A little girl named Maya clutched a warm cupcake at Walmart Henderson while exhaust rolled over the asphalt and my patched leather smelled like rain and gun oil and she said her wish could talk to the dead.

I heard the late-night floor buffer whining inside.
I felt the paper bakery box sweat in my hands.

“Bikers bring wishes to Heaven,” she said.

Her voice was steady, not stage-fright steady—graveyard steady.

She stared at the dollar candles like they were relics.
Tiny tubes of wax, primary colors, one bent like a question.

“How do you know that?” I asked.

She didn’t blink.
“You used to be a cop,” she said. “You took the man in the blue house with the broken mailbox. Your badge had a nick on the star.”

I hadn’t worn that badge in six years.
I had no business hearing the exact chip I used to rub with my thumb at red lights.

She lifted a single candle from the hook.
Yellow.
“My mom said bikers carry the loud prayers.”

I smelled the faint vanilla frost on her fingers.
I heard tires hiss on wet concrete.

“When did she tell you that?”

“Before she fell asleep,” Maya said. “Before the man came back.”
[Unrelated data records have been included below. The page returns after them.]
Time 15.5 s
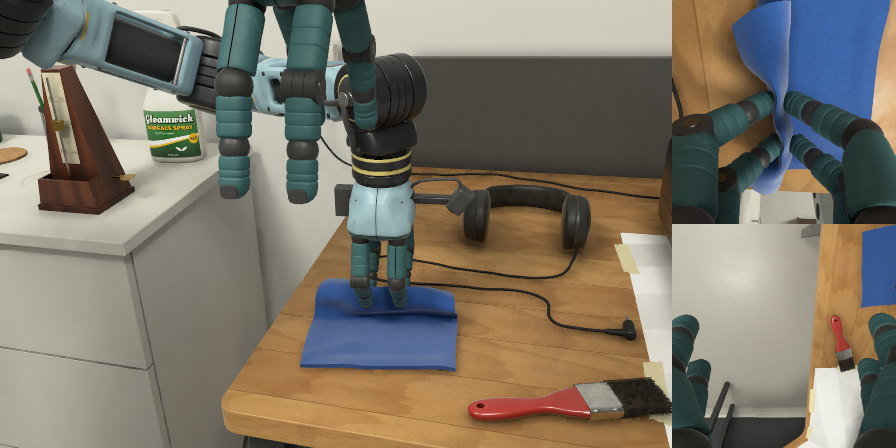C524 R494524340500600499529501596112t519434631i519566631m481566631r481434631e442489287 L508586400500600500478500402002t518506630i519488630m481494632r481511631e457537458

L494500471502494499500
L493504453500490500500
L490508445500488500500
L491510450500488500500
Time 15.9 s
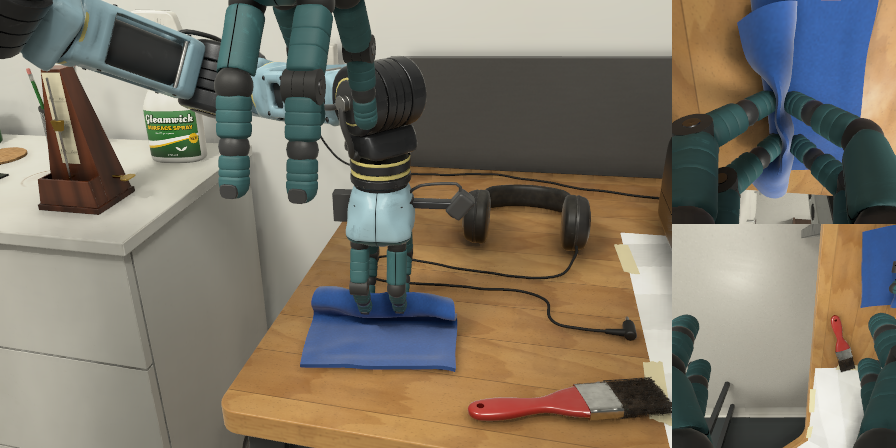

The bakery worker kept his eyes down, pretending not to listen.
It was 12:41 a.m., according to the receipt I crushed in my pocket.

“Back?” I asked.

“She’s not waking up,” Maya said. “I need a candle. I need you to bring it.”

The hinge inside my chest—that stubborn hinge I learned to ignore—swung open like a door in wind.
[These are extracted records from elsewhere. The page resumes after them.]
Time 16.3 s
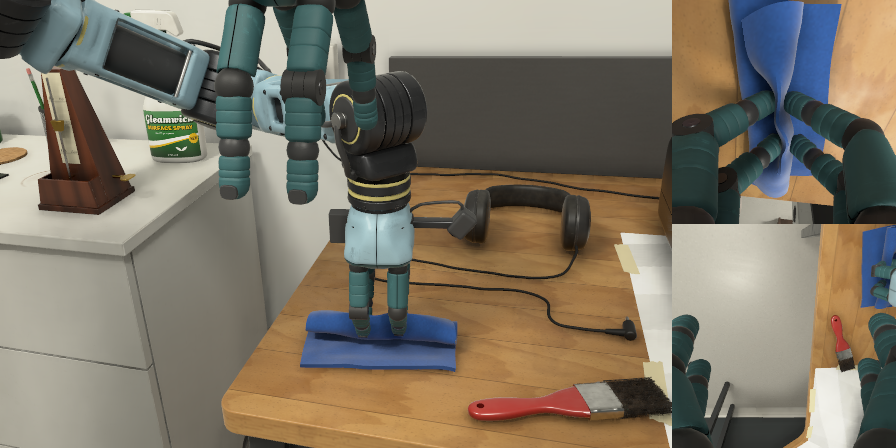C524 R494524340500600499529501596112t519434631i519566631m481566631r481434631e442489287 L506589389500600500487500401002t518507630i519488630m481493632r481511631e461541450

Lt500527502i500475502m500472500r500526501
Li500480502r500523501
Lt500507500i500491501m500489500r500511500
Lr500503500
I opened my mouth and felt the old grit of the name before I said it.
“Deacon,” I told her. “That’s what they call me.”

She nodded like she’d been expecting that answer for years.
“Deacon,” she said. “Bikers protect people.”

It wasn’t a question.
It was a rule.

I set my cupcakes on the candy rack and squatted until my leather creaked.
“What’s your name?”

“Maya.”
She was eight. Determined eyes. A scab on one knee like a stitched star.

“What’s the candle for, Maya?”

“So my wish won’t get lost.”
Then, softer: “So my mom won’t think I forgot her birthday.”

Behind her, a display of discount school glue smelled sharp and chemical.
Beside us, the soda cooler hummed like a distant generator.

“What’s your wish?” I asked.

Her eyes tipped glossy but didn’t spill.
“Tell my mom I’m safe.”

I had arrested a lot of men.
I remembered one too clearly—blue door, broken mailbox, a kitchen reeking of bleach.
I remembered the cuffs biting my palm and the nick in the star.

We paid for the candle with the quarters from my vest pocket, because the swipe machines were down and the cashier had a look like he’d learned not to ask anything.

We stepped into the night.

Henderson’s lot was a wide electric lake, lamps buzzing, moths pinwheeling toward the dead sun.
The air held that half-ozone, half-oil breath towns get after midnight.

My bike waited in the striped handicap zone, rude as sin, chrome beaded with mist.
Black Chapel MC bottom rocker curved like a benediction across my back.

I handed Maya a helmet that could have swallowed her whole.
She shook her head.

“I have to walk,” she said. “I have to count steps.”

“How many?”

“Eighty-three to the bus bench, forty more to the blue house, seven to the broken mailbox.”

She looked up at me like she was the adult and I was the one with midnight candy on my breath.

“Okay,” I said. “I’ll walk.”

I texted the Road Captain with a single word: Rally.

I didn’t need to explain.
Not my club.
Not Black Chapel.

We had rules.
No loud patches, no loud mouths.
Quiet men with loud engines.
Men who once needed a place to confess without kneeling.

We reached the bus bench at eighty-three.
The seat was cold.
I could smell the day-old spill of cheap beer on the concrete.
The town clock stuttered two hesitant chimes.

“Where’s your mom now, Maya?” I asked.

She held the candle like a sparrow.
“He put her in the river,” she said, and the words landed flat on the asphalt between us.